Ma lei Maradona l’ha incontrato?
«No, perché è stato come se mi fossi seduto a tavola con tutta Napoli che mi parlava di lui. È la storia di quei sette anni incredibili in cui lui, con il Napoli, ha vinto due scudetti, una Coppa Italia, una Coppa Uefa e una Supercoppa italiana. È la storia raccontata di chi ha vissuto per lui in quegli anni meravigliosi. Il film è un racconto d’umanità. Io non ho tesi, né ipotesi, semplicemente racconto questo meraviglioso amore».
Amore e Napoli che tornano anche nel suo prossimo film.
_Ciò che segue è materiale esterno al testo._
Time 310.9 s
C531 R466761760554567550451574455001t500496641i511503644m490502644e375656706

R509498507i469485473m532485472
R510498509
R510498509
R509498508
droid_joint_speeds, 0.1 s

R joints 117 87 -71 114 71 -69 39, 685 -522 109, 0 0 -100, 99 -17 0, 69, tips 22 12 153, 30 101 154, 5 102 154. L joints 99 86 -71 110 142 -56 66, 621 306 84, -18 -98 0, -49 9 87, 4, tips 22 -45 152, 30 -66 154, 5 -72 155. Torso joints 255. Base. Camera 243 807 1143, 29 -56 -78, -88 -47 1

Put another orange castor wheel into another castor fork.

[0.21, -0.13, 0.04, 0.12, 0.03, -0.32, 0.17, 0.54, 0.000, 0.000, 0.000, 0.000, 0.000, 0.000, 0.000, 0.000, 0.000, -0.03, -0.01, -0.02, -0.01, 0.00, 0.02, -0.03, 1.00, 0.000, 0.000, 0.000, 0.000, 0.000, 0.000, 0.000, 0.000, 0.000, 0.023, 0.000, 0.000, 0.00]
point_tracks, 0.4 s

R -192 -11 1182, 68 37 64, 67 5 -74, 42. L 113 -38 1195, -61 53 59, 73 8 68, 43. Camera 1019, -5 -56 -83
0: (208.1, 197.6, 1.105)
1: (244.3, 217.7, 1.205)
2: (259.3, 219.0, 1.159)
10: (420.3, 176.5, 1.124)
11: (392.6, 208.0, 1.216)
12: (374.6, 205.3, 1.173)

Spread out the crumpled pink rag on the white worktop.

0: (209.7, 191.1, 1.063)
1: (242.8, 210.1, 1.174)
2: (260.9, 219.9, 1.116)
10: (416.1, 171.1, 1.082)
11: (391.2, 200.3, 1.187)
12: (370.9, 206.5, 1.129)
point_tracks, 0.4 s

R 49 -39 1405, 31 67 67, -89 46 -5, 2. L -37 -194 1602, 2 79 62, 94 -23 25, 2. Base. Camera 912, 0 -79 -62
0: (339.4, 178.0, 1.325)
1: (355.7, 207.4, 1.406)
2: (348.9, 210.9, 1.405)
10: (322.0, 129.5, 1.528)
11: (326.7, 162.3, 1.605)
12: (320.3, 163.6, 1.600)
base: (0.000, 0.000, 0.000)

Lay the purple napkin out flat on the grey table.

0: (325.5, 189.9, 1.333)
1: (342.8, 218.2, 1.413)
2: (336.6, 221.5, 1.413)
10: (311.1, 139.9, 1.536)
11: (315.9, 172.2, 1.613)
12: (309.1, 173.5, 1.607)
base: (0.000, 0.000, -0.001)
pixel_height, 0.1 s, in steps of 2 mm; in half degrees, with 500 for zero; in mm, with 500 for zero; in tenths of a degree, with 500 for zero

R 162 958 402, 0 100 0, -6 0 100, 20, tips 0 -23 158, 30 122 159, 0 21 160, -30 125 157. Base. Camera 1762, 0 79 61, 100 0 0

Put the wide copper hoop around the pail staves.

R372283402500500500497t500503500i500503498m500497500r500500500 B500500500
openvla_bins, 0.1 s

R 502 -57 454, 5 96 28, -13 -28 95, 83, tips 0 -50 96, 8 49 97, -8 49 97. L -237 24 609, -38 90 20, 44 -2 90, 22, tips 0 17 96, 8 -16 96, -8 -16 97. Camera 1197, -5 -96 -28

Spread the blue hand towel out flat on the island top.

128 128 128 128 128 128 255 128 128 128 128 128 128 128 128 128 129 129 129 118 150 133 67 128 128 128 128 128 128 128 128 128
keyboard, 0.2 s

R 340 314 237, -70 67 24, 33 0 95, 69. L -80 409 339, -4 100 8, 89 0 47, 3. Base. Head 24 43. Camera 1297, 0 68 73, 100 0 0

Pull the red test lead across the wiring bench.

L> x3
«In effetti, ho finito venerdì le sei settimane di riprese di Terapia di coppia per amanti, tratto dal romanzo di Diego De Silva».
Cosa ci può anticipare?
«Lo scrittore racconta una storia che andava interpretata in modo diverso, bisognava andare oltre gli stilemi abituali delle ultime commedie italiane. Per questo, per interpretare i due amanti che vanno a fare la terapia di coppia come fossero marito e moglie, ho scelto Ambra Angiolini e Pietro Sermonti, mentre Sergio Rubini mi ha garantito un approccio più classico; e sono grato alla Warner che mi ha permesso di lavorare come volevo».
Quando vedremo il film?
«Ora mi prendo una settimana di vacanza, subito dopo inizio il montaggio e il film uscirà il prossimo novembre».